An effective and well-tolerated strategy in recurrent and/or metastatic head and neck cancer: successive lines of active chemotherapeutic agents
1 Department of Medical Oncology, Centre Léon Bérard, University of Lyon, Lyon, France
2 Hospices Civils de Lyon, Service de Biostatistique, F-69003 Lyon, France
3 CNRS UMR 5558, Laboratoire de Biométrie et Biologie Evolutive, Equipe Biostatistique-Santé, Villeurbanne, France
4 Department of Biostatistics, University of Lyon, Centre Léon Bérard, Lyon, France
5 University of Lyon, Department of Otorhinolaryngology, Hôpital de la Croix-Rousse, Lyon, France
6 Department of Otorhinolaryngology, Centre Hospitalier Lyon Sud, University of Lyon, Pierre-Bénite, Lyon, France
7 Department of Otorhinolaryngology, Hôpital E Herriot, University of Lyon, Lyon, France
8 Department of Otorhinolaryngology, Centre Léon Bérard, University of Lyon, Lyon, France
BMC Cancer 2014, 14:504 doi:10.1186/1471-2407-14-504Published: 10 July 2014
The combination platinum, 5-fluorouracil (5-FU) and cetuximab is the standard first-line regimen of recurrent and/or metastatic head and neck squamous cell carcinoma (HNSCC). Due to the toxicity of this treatment, alternative therapies are often offered to patients. The aim of this study was to evaluate the overall survival obtained with a first line chemotherapy adapted to patients functional status and the administration of all active drugs within successive lines of chemotherapy.
This series included a total of 194 patients with recurrent and/or metastatic HNSCC treated from 2006 to 2011 in a single institution where the administration of successive lines of chemotherapies has been the standard clinical approach. Treatment was administered according to clinical practice guidelines.

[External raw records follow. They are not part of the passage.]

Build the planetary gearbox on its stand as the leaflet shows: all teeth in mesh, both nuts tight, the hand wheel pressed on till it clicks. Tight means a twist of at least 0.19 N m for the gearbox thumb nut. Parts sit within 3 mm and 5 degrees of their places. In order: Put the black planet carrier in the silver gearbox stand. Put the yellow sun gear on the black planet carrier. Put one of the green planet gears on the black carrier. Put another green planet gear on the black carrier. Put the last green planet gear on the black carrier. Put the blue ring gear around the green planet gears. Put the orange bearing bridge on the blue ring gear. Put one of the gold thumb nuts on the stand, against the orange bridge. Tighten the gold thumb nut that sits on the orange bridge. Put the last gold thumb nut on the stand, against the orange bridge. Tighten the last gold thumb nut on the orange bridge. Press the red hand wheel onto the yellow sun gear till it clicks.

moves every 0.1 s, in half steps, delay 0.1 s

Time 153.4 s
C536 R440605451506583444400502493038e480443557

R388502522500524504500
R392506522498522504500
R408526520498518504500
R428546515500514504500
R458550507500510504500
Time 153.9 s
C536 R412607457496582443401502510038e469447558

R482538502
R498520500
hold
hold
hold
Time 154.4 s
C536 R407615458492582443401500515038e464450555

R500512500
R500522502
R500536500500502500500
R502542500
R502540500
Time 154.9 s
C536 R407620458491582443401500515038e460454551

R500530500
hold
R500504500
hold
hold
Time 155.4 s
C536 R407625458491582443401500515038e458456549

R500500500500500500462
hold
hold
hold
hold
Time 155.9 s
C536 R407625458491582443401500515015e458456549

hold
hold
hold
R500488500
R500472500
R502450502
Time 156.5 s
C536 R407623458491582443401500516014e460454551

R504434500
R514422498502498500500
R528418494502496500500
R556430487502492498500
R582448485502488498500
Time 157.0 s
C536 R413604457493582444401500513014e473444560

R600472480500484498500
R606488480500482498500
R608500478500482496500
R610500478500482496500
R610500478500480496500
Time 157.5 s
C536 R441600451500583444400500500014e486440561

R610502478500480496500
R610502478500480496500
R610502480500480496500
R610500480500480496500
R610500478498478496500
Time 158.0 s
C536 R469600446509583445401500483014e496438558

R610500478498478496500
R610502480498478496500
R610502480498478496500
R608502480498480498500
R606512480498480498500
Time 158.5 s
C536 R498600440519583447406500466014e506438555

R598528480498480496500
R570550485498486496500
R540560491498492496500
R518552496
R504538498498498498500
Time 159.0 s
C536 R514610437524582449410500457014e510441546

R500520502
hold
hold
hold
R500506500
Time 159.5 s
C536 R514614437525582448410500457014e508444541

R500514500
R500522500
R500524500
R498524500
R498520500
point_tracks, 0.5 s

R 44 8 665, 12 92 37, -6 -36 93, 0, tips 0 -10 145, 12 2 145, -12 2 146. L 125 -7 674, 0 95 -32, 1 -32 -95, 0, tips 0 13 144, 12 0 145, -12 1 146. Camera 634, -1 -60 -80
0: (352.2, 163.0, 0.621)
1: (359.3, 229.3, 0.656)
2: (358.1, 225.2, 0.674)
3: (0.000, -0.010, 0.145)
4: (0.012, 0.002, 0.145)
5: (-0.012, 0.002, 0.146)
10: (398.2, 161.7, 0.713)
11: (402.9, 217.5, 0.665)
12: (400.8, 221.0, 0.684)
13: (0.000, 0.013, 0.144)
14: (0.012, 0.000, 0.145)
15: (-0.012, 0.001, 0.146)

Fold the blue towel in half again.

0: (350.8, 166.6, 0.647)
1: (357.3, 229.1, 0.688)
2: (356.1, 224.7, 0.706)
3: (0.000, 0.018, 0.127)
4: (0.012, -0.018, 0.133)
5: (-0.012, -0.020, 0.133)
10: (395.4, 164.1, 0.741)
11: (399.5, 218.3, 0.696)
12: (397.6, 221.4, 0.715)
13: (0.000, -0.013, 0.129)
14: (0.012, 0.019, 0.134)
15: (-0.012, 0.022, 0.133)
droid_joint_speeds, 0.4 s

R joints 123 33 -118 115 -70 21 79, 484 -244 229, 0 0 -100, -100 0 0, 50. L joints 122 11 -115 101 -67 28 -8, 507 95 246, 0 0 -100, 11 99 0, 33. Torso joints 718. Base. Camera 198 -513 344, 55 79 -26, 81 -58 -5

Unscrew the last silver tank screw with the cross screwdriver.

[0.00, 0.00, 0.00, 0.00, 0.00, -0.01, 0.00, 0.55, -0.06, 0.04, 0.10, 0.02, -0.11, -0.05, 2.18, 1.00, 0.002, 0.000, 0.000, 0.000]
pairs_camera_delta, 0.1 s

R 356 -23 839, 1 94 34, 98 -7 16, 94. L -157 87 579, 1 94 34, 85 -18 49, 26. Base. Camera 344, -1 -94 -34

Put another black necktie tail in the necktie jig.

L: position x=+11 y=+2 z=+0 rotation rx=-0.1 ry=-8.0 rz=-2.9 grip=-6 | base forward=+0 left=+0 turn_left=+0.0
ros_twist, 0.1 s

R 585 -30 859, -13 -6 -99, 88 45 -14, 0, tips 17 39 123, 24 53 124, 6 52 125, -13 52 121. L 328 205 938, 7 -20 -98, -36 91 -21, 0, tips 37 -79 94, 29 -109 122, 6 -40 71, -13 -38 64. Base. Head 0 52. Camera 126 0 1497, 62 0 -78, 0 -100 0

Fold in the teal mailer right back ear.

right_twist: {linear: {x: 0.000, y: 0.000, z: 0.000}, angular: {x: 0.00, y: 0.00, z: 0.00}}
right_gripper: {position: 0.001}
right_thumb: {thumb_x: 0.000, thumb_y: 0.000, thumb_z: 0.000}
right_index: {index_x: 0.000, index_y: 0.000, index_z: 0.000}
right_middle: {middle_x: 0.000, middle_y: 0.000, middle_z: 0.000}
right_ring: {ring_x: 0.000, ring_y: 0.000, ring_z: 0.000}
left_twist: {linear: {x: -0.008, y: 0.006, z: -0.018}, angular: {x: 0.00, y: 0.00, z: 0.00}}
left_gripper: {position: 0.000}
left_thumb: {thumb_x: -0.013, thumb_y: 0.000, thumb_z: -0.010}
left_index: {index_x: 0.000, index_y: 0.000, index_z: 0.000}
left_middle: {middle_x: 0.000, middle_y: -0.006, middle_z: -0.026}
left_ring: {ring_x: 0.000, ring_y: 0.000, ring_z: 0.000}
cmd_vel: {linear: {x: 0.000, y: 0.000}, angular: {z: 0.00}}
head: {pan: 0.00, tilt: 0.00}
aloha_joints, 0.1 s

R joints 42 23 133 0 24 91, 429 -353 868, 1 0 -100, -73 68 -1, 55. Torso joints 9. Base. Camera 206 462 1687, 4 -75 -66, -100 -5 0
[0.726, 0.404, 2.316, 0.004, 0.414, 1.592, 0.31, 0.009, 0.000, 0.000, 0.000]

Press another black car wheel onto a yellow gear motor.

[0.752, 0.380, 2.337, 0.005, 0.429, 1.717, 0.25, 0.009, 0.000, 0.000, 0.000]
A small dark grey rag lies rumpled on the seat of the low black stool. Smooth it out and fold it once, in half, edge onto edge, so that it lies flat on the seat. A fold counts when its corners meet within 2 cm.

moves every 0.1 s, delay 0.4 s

Most patients received at least two treatment lines. Only 11 patients (6%) were treated with a combination of cisplatin, 5-FU and cetuximab in front line, but most patients received at least one platinum-based regimen (n = 154 patients, 78%); 162 (82%) received taxanes, 36 (18%) received 5-FU, 27 (14%) received capecitabine, 67 (34%) received methotrexate and 134 (68%) received cetuximab. The median overall survival was 9.8 months (95% CI: 8.1-11.4 months) and reached 13.1 months among the subgroup of 131 patients eligible for inclusion in a clinical trial.
The survival outcomes of patients treated in the first-line setting with chemotherapy regimens adapted to their functional status, followed by several subsequent regimens were comparable with published outcomes of patients treated by platinum, 5-FU and cetuximab.